3. POINTS SPÉCIFIQUES CONCERNANT LES INFECTIONS PROTHÉTIQUES EN CHIRURGIE VASCULAIRE
L’essentiel des stratégies d’évaluation et de prophylaxie présentées dans les
paragraphes précédents s’appliquent à tout type de chirurgie prothétique. Nous
développerons brièvement dans cette partie les quelques spécificités liées à la
Questions pour un champion en Anesthésie
115
chirurgie vasculaire.
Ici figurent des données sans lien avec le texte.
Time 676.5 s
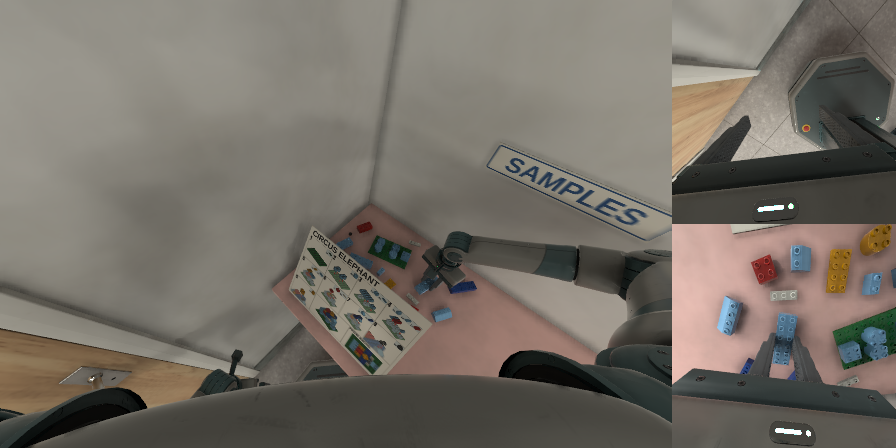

Dans cette chirurgie, les interventions avec mise en place
de matériel se compliquent d’infection de prothèse dans 1 à 4 % des cas [32].
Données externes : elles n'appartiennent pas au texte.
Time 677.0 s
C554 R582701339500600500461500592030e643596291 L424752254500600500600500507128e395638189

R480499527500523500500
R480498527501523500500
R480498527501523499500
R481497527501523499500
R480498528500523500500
Au-delà du sepsis, il existe un risque thrombotique élevé pouvant mettre en jeu
le pronostic vital et fonctionnel du patient à court terme. La microbiologie des
infections prothétiques vasculaires est proche de celles des infections orthopédiques avec une prédominance de Staphylococcus [33]. Ainsi, une stratégie
basée sur le dépistage du SARM en chirurgie vasculaire semble pertinente en
termes de réduction de la morbi-mortalité [34]. Cette stratégie pourrait être
dirigée notamment sur les sites concernés par la chirurgie (dépistage du SARM
au niveau du nez, aisselles et périnée dans le cas d’un pontage axillo-bifémoral
par exemple). Les molécules recommandées pour l’antibioprophylaxie en
contexte communautaire sont la céfazoline et la céfuroxime [10]. Chez les patients
hospitalisés plus de 48 h, bénéficiant d’une ré intervention précoce ou porteurs
de SARM, une antibioprophylaxie par vancomycine sera instaurée selon les
modalités exposées précédemment. Il convient de noter qu’il n’est pas recommandé d’ajouter une molécule anti-BGN en cas d’utilisation de vancomycine. De
même, contrairement à la chirurgie orthopédique prothétique, en cas d’allergie à
la pénicilline, la vancomycine utilisée seule est l’alternative de choix [10]. Enfin,
l’utilisation de prothèses imprégnées d’antibiotiques pourrait présenter un intérêt
anti-infectieux mais il n’existe pas à ce jour de séries concernant l’utilisation
éventuelle de ces matériels chez l’homme [35].
CONCLUSION
L’antibioprophylaxie des chirurgies prothétiques doit répondre à des critères
de qualité bien établis. Le dépistage du portage de SARM chez les sujets à risque
puis la décontamination et l’utilisation de vancomycine chez les patients porteurs
de SARM, est une stratégie logique et étayée par plusieurs études. Son impact
sur l’écosystème doit faire l’objet d’une attention particulière.